As a collector, you definitely want to be sure that the work of art you’re buying is in fact authentic.
by Jeffrey Grunthaner
While all kinds of Certificates of Authenticity (COAs) exist, the difficulty lies in determining which are valid and legally binding, and which deceptively authenticating the genuine artwork. Apart from galleries, websites (like eBay), artists, and auction houses all claim to use and authorize some kind of guarantee for the works they sell. And while often the terms of these agreements are perfectly valid, the authenticity of a work is only ensured if the Certificate is viewed prior to actually purchasing a work. As a collector, you definitely want to be sure that the work of art you’re buying is in fact authentic. Luckily, we have for you a series of guidelines to help you navigate the process.
Collectors can’t authenticate a painting retroactively. As the website ArtBusiness.com states, “unless a certificate of authenticity originates from and is signed by either the artist who created the art, the publisher of the art (in the case of limited editions), a confirmed established dealer or agent of the artist (not a casual third party or reseller), or an acknowledged expert on the artist, that certificate is pretty much meaningless.”
A bonafide COA should include a description of the artwork. If you were to purchase, for example, Fariba Baghi‘s 2018 work Ceremony, the COA would take account of the medium (mixed media on canvas), the artist’s name, the provenance of the work, and, if applicable, additional sources that discuss, comment upon, or otherwise verify the authenticity of this painting. Again, according to ArtBusiness.com, “Images of the art in question are also good. The title and qualifications of the individual or entity who authored and signed the certificate should also be included, as well as their contact information, and both contact information and qualifications must be verifiable.”
Qualified authorities provide another way in which works can be validated. The qualifications of the authority generally hinge on a person’s resume. “Qualified authorities,” writes Alan Bamberger, “are people who have extensively studied the artists in question, published scholarly papers about them, curated museum or major gallery shows about them, teach courses about them, buy or sell at least dozens or preferably hundreds of works of art by them, write books or articles or exhibition catalogues or essays about them, and so on.” Of course, a qualified authority could simply be the artist himself, which is especially true when buying a work from the artist herself. As Bamberger points out, “when collecting works from artists who have passed away, then living relatives or spouses of artists, employees of artists, direct descendants of artists, heirs of artists, or people who have legal, formal, or estate-granted entitlements or permission to pass judgment on works of art by certain artists all qualify as authorities.”

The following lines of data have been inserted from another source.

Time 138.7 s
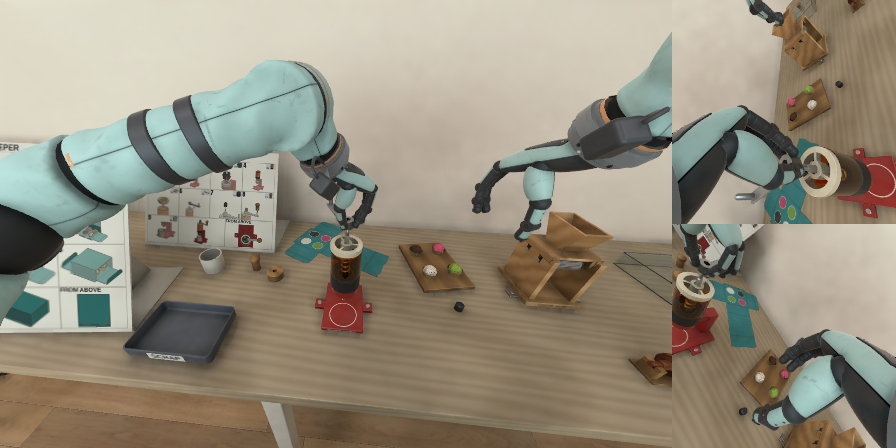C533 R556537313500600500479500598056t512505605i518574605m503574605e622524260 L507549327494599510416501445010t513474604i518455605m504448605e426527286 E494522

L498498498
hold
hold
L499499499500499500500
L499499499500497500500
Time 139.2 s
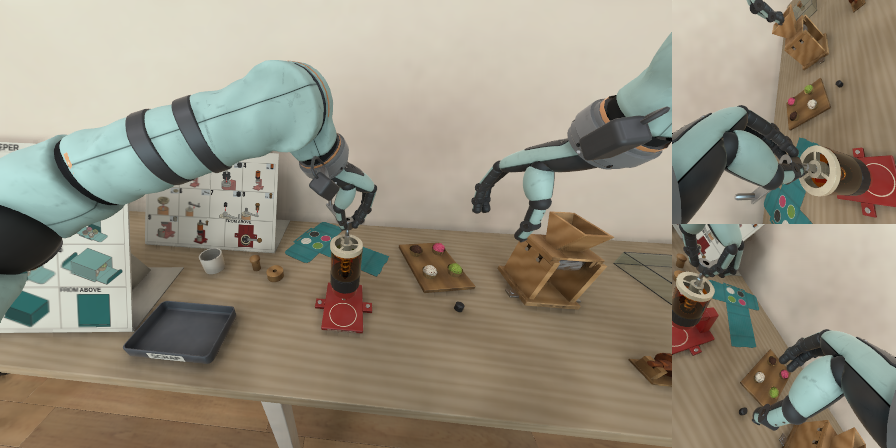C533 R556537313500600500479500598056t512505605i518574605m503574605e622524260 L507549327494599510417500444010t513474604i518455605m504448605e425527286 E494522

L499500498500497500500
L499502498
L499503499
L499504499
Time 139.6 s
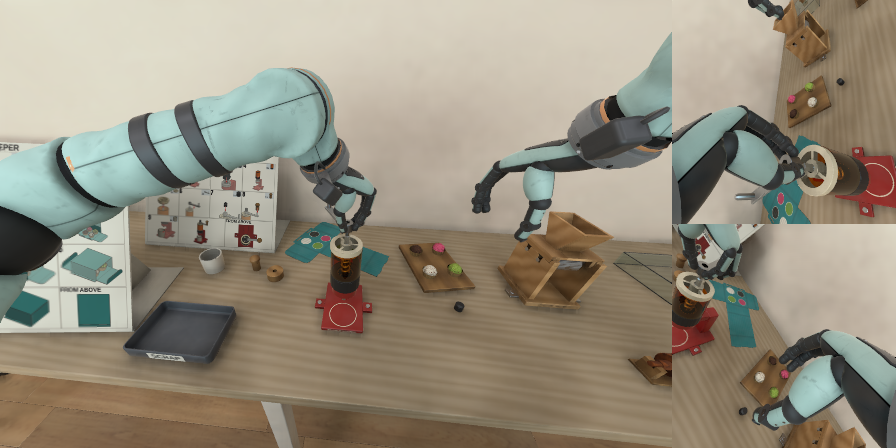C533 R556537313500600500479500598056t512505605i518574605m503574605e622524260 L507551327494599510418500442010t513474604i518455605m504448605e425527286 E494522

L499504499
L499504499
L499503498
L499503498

All of which is to say that formal certificates of authenticity are not always necessary to validate the authenticity of a work. In the words of Alan Bamberger, “any valid receipt, bill of sale or proof of purchase either directly from the artist or from a confirmed and established dealer, reseller, publisher, representative or agent of the artist will do. An appraisal from a recognized authority or expert on the artist which includes a statement or guarantee of authenticity is also acceptable. Whenever authenticity is at issue, only conclusive statements of authorship from a RECOGNIZED or QUALIFIED expert on the art or artist in question are acceptable, not informal statements, opinions or offhand price estimates from anyone who happens to buy or sell or appraise or otherwise transact in occasional works by the artist in question.”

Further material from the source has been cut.